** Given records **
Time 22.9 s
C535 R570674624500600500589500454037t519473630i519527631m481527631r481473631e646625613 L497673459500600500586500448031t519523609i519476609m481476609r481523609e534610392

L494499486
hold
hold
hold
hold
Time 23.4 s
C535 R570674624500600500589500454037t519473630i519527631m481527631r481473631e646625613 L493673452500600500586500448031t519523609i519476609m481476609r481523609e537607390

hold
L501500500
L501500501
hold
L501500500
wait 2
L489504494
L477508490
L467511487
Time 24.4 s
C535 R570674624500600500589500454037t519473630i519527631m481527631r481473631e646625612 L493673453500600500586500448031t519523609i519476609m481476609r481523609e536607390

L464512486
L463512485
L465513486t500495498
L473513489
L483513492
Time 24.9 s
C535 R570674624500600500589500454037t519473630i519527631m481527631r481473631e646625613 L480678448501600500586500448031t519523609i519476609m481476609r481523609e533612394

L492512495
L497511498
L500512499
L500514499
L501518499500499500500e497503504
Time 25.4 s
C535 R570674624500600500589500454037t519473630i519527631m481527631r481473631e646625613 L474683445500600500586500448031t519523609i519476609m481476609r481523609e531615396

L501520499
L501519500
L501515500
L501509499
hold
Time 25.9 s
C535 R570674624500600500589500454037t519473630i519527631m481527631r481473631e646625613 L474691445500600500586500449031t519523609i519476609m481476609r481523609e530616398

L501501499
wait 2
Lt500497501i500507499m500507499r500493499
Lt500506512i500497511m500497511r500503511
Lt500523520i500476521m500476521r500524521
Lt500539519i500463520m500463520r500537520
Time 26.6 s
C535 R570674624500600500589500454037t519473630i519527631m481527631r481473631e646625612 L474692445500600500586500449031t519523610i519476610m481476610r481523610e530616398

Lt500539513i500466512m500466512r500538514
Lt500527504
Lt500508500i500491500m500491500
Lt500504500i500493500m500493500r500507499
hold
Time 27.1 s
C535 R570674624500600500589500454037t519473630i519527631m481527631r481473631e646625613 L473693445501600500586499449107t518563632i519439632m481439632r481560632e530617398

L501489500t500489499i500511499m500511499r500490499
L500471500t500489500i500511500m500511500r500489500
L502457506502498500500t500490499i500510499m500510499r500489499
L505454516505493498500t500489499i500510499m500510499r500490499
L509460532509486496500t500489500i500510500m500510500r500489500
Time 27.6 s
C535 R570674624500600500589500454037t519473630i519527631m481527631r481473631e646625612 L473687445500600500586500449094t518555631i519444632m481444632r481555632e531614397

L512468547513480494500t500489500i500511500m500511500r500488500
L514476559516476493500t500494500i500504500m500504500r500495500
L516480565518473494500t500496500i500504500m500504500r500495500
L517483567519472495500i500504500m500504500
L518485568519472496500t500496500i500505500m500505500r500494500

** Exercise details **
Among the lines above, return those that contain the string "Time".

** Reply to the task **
Time 22.9 s
Time 23.4 s
Time 24.4 s
Time 24.9 s
Time 25.4 s
Time 25.9 s
Time 26.6 s
Time 27.1 s
Time 27.6 s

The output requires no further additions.